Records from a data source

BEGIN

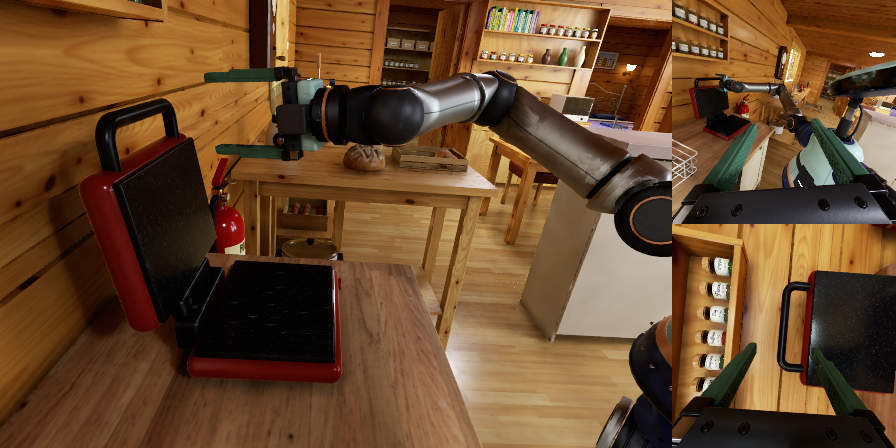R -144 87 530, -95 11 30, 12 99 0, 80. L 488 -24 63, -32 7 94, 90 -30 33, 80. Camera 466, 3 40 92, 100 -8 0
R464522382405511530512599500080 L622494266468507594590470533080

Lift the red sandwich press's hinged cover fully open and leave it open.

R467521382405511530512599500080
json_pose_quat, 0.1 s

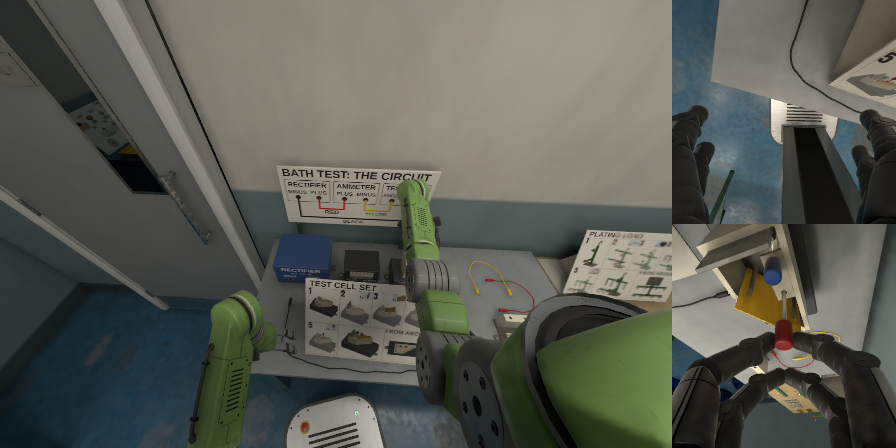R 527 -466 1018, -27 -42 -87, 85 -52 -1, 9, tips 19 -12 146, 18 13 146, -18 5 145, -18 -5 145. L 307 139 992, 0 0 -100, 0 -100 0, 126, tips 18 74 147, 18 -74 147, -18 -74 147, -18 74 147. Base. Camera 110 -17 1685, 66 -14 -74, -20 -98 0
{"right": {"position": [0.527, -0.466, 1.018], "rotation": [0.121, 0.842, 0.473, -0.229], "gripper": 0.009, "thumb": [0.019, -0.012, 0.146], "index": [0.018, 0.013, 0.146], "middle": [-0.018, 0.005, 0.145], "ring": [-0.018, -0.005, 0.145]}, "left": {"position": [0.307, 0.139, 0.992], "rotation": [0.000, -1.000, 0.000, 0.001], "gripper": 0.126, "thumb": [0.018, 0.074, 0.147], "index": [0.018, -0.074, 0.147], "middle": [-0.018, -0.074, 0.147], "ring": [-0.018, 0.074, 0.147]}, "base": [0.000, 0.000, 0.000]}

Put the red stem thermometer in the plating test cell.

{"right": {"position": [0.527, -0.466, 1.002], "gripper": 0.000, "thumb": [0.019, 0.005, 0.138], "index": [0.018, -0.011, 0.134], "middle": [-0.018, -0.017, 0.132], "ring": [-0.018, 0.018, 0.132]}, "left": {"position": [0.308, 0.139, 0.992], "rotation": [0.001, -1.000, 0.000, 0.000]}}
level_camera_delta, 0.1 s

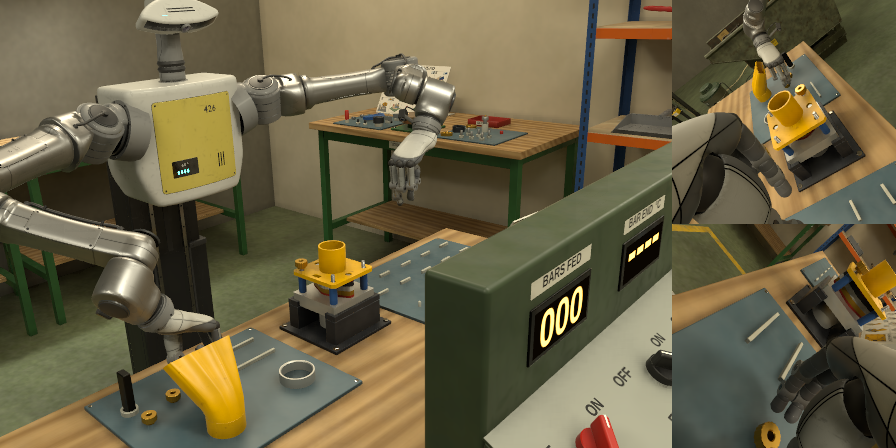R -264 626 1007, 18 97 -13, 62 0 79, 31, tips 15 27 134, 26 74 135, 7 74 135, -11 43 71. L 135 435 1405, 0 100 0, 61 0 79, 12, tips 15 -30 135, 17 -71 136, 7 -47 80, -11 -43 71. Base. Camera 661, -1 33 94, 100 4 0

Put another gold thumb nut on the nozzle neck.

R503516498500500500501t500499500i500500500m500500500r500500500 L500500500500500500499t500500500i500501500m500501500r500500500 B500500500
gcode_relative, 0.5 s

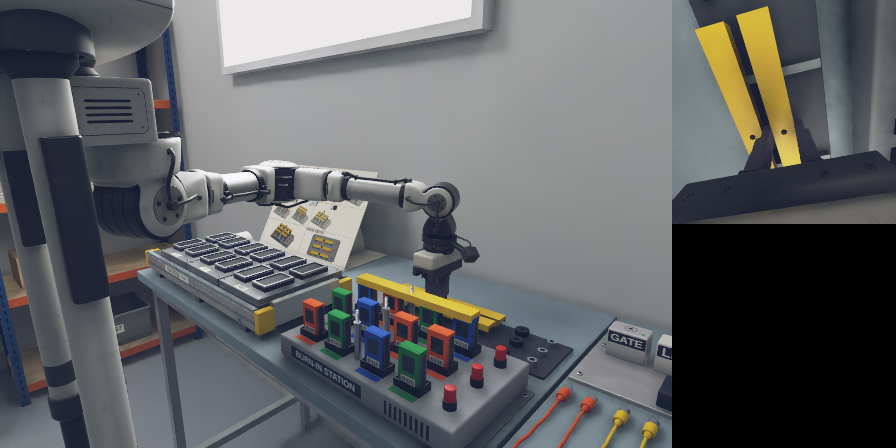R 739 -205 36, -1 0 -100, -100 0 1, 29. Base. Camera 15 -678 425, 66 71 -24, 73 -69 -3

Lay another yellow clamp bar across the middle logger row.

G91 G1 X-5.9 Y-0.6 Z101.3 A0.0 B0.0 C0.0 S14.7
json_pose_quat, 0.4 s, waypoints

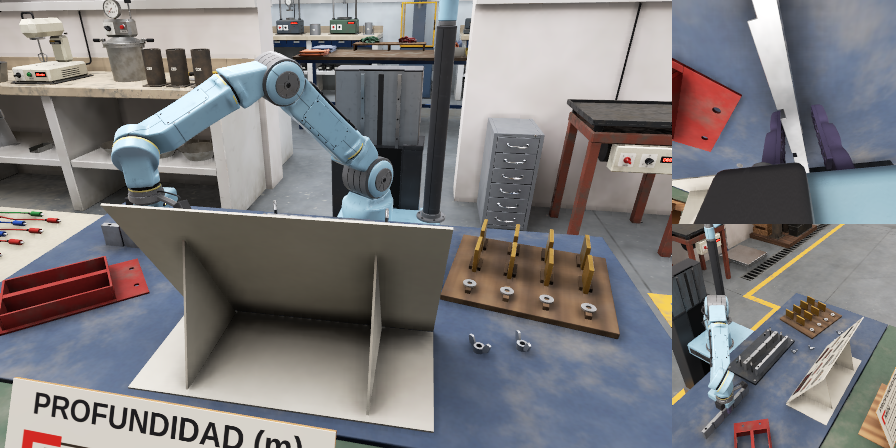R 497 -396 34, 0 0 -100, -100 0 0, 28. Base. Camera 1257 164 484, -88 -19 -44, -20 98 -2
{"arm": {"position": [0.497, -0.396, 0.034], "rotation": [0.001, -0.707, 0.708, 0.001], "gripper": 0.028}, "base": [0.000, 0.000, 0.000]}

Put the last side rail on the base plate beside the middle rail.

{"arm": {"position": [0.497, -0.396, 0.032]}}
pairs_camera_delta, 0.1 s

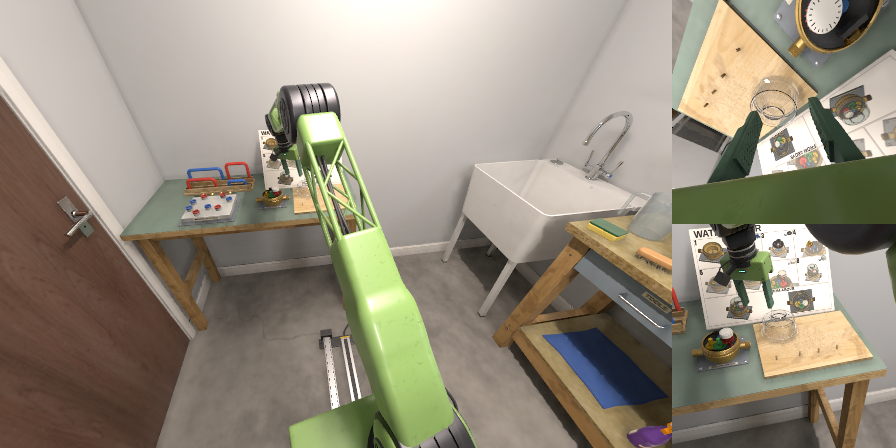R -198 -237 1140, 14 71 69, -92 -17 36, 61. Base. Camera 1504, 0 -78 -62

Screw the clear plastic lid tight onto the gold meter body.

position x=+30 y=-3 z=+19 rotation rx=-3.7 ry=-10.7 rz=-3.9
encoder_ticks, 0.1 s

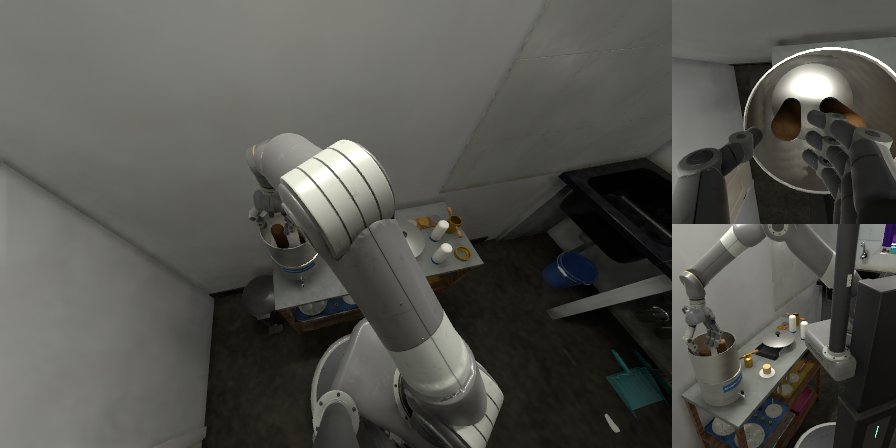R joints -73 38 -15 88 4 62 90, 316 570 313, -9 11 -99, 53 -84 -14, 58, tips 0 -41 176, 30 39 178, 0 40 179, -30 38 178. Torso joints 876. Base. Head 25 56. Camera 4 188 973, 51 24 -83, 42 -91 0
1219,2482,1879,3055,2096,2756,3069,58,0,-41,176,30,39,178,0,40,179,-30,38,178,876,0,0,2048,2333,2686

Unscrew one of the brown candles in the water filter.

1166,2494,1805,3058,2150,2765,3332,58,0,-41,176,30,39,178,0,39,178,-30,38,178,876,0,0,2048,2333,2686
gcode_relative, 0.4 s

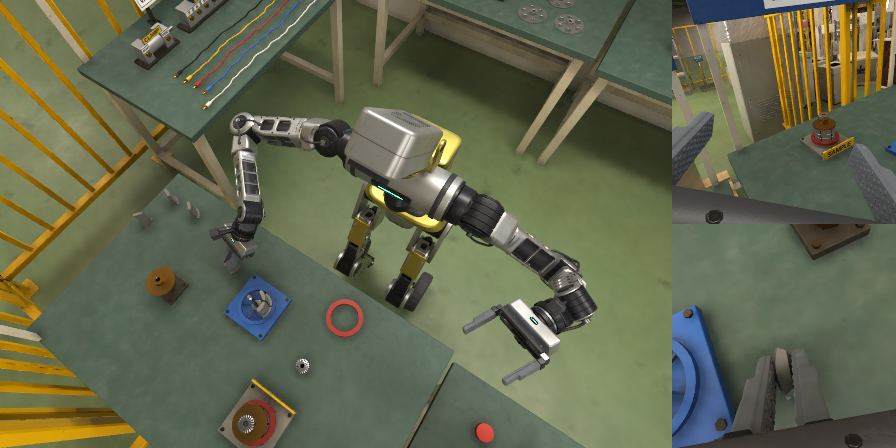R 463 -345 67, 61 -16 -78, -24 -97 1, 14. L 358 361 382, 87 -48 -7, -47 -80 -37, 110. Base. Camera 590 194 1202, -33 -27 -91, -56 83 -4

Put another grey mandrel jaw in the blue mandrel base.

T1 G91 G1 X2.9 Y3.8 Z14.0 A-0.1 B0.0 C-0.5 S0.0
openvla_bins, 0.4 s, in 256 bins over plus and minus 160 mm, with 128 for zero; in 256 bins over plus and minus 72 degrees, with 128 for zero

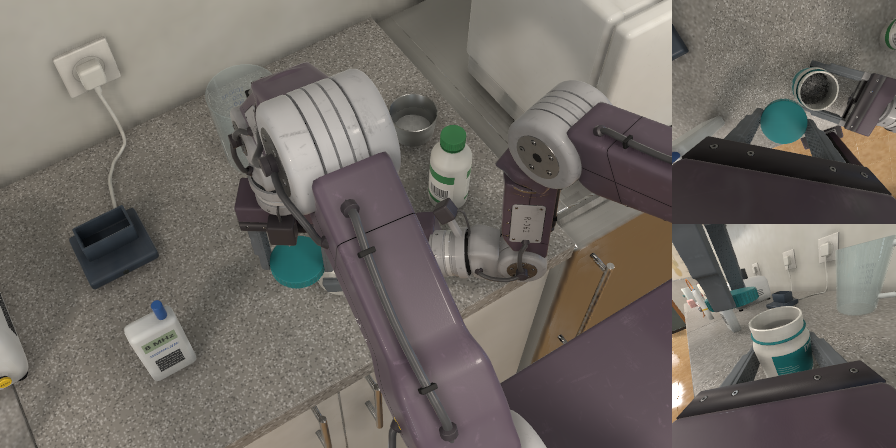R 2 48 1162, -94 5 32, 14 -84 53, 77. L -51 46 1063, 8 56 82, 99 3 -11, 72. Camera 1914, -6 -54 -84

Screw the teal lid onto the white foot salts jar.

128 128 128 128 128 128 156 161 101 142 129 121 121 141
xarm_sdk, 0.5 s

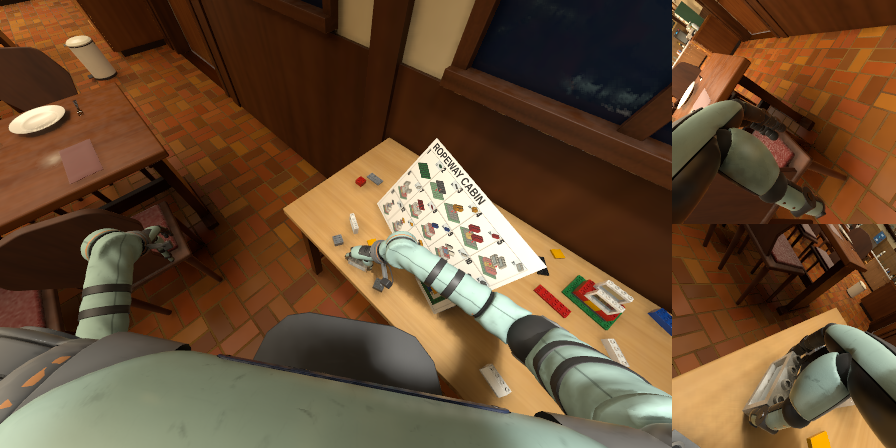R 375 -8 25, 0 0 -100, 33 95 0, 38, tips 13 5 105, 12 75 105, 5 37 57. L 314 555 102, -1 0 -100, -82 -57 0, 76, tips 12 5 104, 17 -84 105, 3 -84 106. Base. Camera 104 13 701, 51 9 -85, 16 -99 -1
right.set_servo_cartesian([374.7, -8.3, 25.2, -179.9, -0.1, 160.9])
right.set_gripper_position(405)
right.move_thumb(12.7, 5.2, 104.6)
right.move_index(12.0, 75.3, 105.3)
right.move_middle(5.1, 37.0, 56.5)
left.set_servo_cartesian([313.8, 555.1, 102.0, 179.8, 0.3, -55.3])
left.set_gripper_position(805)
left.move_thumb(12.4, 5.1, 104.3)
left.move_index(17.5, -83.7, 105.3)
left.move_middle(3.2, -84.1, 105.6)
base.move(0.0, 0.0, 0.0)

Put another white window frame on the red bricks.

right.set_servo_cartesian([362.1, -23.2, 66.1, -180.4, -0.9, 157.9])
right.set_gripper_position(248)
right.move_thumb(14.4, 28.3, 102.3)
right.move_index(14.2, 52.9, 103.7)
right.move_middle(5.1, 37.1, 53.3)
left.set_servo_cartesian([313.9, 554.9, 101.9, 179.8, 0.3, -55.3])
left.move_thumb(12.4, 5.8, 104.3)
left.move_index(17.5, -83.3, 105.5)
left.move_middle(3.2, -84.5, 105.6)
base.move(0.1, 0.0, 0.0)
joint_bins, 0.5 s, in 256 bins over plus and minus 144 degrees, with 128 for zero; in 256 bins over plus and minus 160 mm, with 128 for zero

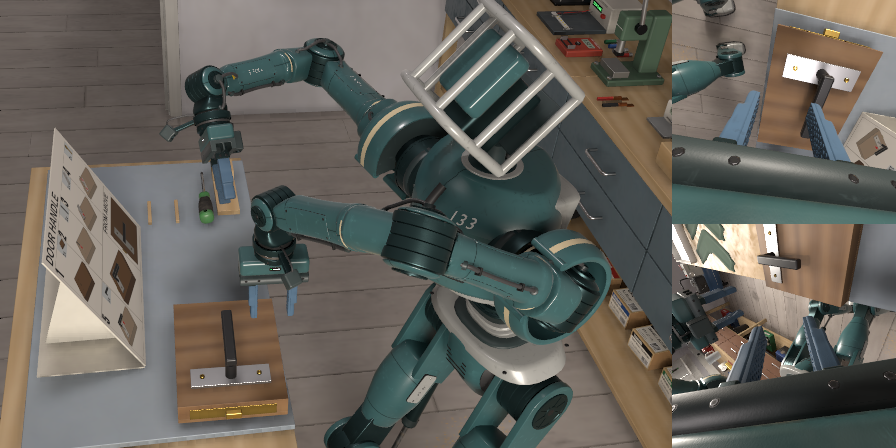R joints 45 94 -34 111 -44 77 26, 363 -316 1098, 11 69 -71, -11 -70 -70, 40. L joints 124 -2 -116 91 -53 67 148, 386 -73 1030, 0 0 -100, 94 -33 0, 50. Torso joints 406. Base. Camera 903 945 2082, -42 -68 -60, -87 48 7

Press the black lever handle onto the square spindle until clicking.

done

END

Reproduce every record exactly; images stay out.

R -144 87 530, -95 11 30, 12 99 0, 80. L 488 -24 63, -32 7 94, 90 -30 33, 80. Camera 466, 3 40 92, 100 -8 0
R464522382405511530512599500080 L622494266468507594590470533080

Lift the red sandwich press's hinged cover fully open and leave it open.

R467521382405511530512599500080
json_pose_quat, 0.1 s

R 527 -466 1018, -27 -42 -87, 85 -52 -1, 9, tips 19 -12 146, 18 13 146, -18 5 145, -18 -5 145. L 307 139 992, 0 0 -100, 0 -100 0, 126, tips 18 74 147, 18 -74 147, -18 -74 147, -18 74 147. Base. Camera 110 -17 1685, 66 -14 -74, -20 -98 0
{"right": {"position": [0.527, -0.466, 1.018], "rotation": [0.121, 0.842, 0.473, -0.229], "gripper": 0.009, "thumb": [0.019, -0.012, 0.146], "index": [0.018, 0.013, 0.146], "middle": [-0.018, 0.005, 0.145], "ring": [-0.018, -0.005, 0.145]}, "left": {"position": [0.307, 0.139, 0.992], "rotation": [0.000, -1.000, 0.000, 0.001], "gripper": 0.126, "thumb": [0.018, 0.074, 0.147], "index": [0.018, -0.074, 0.147], "middle": [-0.018, -0.074, 0.147], "ring": [-0.018, 0.074, 0.147]}, "base": [0.000, 0.000, 0.000]}

Put the red stem thermometer in the plating test cell.

{"right": {"position": [0.527, -0.466, 1.002], "gripper": 0.000, "thumb": [0.019, 0.005, 0.138], "index": [0.018, -0.011, 0.134], "middle": [-0.018, -0.017, 0.132], "ring": [-0.018, 0.018, 0.132]}, "left": {"position": [0.308, 0.139, 0.992], "rotation": [0.001, -1.000, 0.000, 0.000]}}
level_camera_delta, 0.1 s

R -264 626 1007, 18 97 -13, 62 0 79, 31, tips 15 27 134, 26 74 135, 7 74 135, -11 43 71. L 135 435 1405, 0 100 0, 61 0 79, 12, tips 15 -30 135, 17 -71 136, 7 -47 80, -11 -43 71. Base. Camera 661, -1 33 94, 100 4 0

Put another gold thumb nut on the nozzle neck.

R503516498500500500501t500499500i500500500m500500500r500500500 L500500500500500500499t500500500i500501500m500501500r500500500 B500500500
gcode_relative, 0.5 s

R 739 -205 36, -1 0 -100, -100 0 1, 29. Base. Camera 15 -678 425, 66 71 -24, 73 -69 -3

Lay another yellow clamp bar across the middle logger row.

G91 G1 X-5.9 Y-0.6 Z101.3 A0.0 B0.0 C0.0 S14.7
json_pose_quat, 0.4 s, waypoints

R 497 -396 34, 0 0 -100, -100 0 0, 28. Base. Camera 1257 164 484, -88 -19 -44, -20 98 -2
{"arm": {"position": [0.497, -0.396, 0.034], "rotation": [0.001, -0.707, 0.708, 0.001], "gripper": 0.028}, "base": [0.000, 0.000, 0.000]}

Put the last side rail on the base plate beside the middle rail.

{"arm": {"position": [0.497, -0.396, 0.032]}}
pairs_camera_delta, 0.1 s

R -198 -237 1140, 14 71 69, -92 -17 36, 61. Base. Camera 1504, 0 -78 -62

Screw the clear plastic lid tight onto the gold meter body.

position x=+30 y=-3 z=+19 rotation rx=-3.7 ry=-10.7 rz=-3.9
encoder_ticks, 0.1 s

R joints -73 38 -15 88 4 62 90, 316 570 313, -9 11 -99, 53 -84 -14, 58, tips 0 -41 176, 30 39 178, 0 40 179, -30 38 178. Torso joints 876. Base. Head 25 56. Camera 4 188 973, 51 24 -83, 42 -91 0
1219,2482,1879,3055,2096,2756,3069,58,0,-41,176,30,39,178,0,40,179,-30,38,178,876,0,0,2048,2333,2686

Unscrew one of the brown candles in the water filter.

1166,2494,1805,3058,2150,2765,3332,58,0,-41,176,30,39,178,0,39,178,-30,38,178,876,0,0,2048,2333,2686
gcode_relative, 0.4 s

R 463 -345 67, 61 -16 -78, -24 -97 1, 14. L 358 361 382, 87 -48 -7, -47 -80 -37, 110. Base. Camera 590 194 1202, -33 -27 -91, -56 83 -4

Put another grey mandrel jaw in the blue mandrel base.

T1 G91 G1 X2.9 Y3.8 Z14.0 A-0.1 B0.0 C-0.5 S0.0
openvla_bins, 0.4 s, in 256 bins over plus and minus 160 mm, with 128 for zero; in 256 bins over plus and minus 72 degrees, with 128 for zero

R 2 48 1162, -94 5 32, 14 -84 53, 77. L -51 46 1063, 8 56 82, 99 3 -11, 72. Camera 1914, -6 -54 -84

Screw the teal lid onto the white foot salts jar.

128 128 128 128 128 128 156 161 101 142 129 121 121 141
xarm_sdk, 0.5 s

R 375 -8 25, 0 0 -100, 33 95 0, 38, tips 13 5 105, 12 75 105, 5 37 57. L 314 555 102, -1 0 -100, -82 -57 0, 76, tips 12 5 104, 17 -84 105, 3 -84 106. Base. Camera 104 13 701, 51 9 -85, 16 -99 -1
right.set_servo_cartesian([374.7, -8.3, 25.2, -179.9, -0.1, 160.9])
right.set_gripper_position(405)
right.move_thumb(12.7, 5.2, 104.6)
right.move_index(12.0, 75.3, 105.3)
right.move_middle(5.1, 37.0, 56.5)
left.set_servo_cartesian([313.8, 555.1, 102.0, 179.8, 0.3, -55.3])
left.set_gripper_position(805)
left.move_thumb(12.4, 5.1, 104.3)
left.move_index(17.5, -83.7, 105.3)
left.move_middle(3.2, -84.1, 105.6)
base.move(0.0, 0.0, 0.0)

Put another white window frame on the red bricks.

right.set_servo_cartesian([362.1, -23.2, 66.1, -180.4, -0.9, 157.9])
right.set_gripper_position(248)
right.move_thumb(14.4, 28.3, 102.3)
right.move_index(14.2, 52.9, 103.7)
right.move_middle(5.1, 37.1, 53.3)
left.set_servo_cartesian([313.9, 554.9, 101.9, 179.8, 0.3, -55.3])
left.move_thumb(12.4, 5.8, 104.3)
left.move_index(17.5, -83.3, 105.5)
left.move_middle(3.2, -84.5, 105.6)
base.move(0.1, 0.0, 0.0)
joint_bins, 0.5 s, in 256 bins over plus and minus 144 degrees, with 128 for zero; in 256 bins over plus and minus 160 mm, with 128 for zero

R joints 45 94 -34 111 -44 77 26, 363 -316 1098, 11 69 -71, -11 -70 -70, 40. L joints 124 -2 -116 91 -53 67 148, 386 -73 1030, 0 0 -100, 94 -33 0, 50. Torso joints 406. Base. Camera 903 945 2082, -42 -68 -60, -87 48 7

Press the black lever handle onto the square spindle until clicking.

done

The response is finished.